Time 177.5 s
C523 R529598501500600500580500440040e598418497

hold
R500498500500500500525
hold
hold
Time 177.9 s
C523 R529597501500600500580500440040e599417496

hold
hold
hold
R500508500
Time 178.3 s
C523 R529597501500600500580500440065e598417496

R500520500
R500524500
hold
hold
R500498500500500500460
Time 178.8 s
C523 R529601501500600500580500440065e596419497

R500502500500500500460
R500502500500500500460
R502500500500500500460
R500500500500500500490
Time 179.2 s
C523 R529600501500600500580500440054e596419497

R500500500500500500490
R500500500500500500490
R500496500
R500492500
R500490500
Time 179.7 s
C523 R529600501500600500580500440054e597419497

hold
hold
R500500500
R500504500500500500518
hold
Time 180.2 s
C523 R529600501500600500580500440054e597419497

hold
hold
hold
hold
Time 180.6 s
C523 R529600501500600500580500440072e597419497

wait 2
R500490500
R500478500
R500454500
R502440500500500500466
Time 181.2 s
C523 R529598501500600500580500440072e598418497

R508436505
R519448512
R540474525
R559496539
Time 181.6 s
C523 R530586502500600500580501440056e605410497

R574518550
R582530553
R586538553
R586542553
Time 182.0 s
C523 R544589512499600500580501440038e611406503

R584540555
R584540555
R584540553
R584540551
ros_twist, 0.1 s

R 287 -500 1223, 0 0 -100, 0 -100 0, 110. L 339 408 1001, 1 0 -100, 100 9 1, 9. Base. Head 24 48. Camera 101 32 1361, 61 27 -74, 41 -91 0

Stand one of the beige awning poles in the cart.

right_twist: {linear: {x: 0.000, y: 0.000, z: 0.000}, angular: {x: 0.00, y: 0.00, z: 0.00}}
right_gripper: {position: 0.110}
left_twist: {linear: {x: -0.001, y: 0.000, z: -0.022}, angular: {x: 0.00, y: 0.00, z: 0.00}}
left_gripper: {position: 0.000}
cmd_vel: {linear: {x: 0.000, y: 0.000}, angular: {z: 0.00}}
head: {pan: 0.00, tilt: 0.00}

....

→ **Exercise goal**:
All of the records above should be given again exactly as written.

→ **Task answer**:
Time 177.5 s
C523 R529598501500600500580500440040e598418497

hold
R500498500500500500525
hold
hold
Time 177.9 s
C523 R529597501500600500580500440040e599417496

hold
hold
hold
R500508500
Time 178.3 s
C523 R529597501500600500580500440065e598417496

R500520500
R500524500
hold
hold
R500498500500500500460
Time 178.8 s
C523 R529601501500600500580500440065e596419497

R500502500500500500460
R500502500500500500460
R502500500500500500460
R500500500500500500490
Time 179.2 s
C523 R529600501500600500580500440054e596419497

R500500500500500500490
R500500500500500500490
R500496500
R500492500
R500490500
Time 179.7 s
C523 R529600501500600500580500440054e597419497

hold
hold
R500500500
R500504500500500500518
hold
Time 180.2 s
C523 R529600501500600500580500440054e597419497

hold
hold
hold
hold
Time 180.6 s
C523 R529600501500600500580500440072e597419497

wait 2
R500490500
R500478500
R500454500
R502440500500500500466
Time 181.2 s
C523 R529598501500600500580500440072e598418497

R508436505
R519448512
R540474525
R559496539
Time 181.6 s
C523 R530586502500600500580501440056e605410497

R574518550
R582530553
R586538553
R586542553
Time 182.0 s
C523 R544589512499600500580501440038e611406503

R584540555
R584540555
R584540553
R584540551
ros_twist, 0.1 s

R 287 -500 1223, 0 0 -100, 0 -100 0, 110. L 339 408 1001, 1 0 -100, 100 9 1, 9. Base. Head 24 48. Camera 101 32 1361, 61 27 -74, 41 -91 0

Stand one of the beige awning poles in the cart.

right_twist: {linear: {x: 0.000, y: 0.000, z: 0.000}, angular: {x: 0.00, y: 0.00, z: 0.00}}
right_gripper: {position: 0.110}
left_twist: {linear: {x: -0.001, y: 0.000, z: -0.022}, angular: {x: 0.00, y: 0.00, z: 0.00}}
left_gripper: {position: 0.000}
cmd_vel: {linear: {x: 0.000, y: 0.000}, angular: {z: 0.00}}
head: {pan: 0.00, tilt: 0.00}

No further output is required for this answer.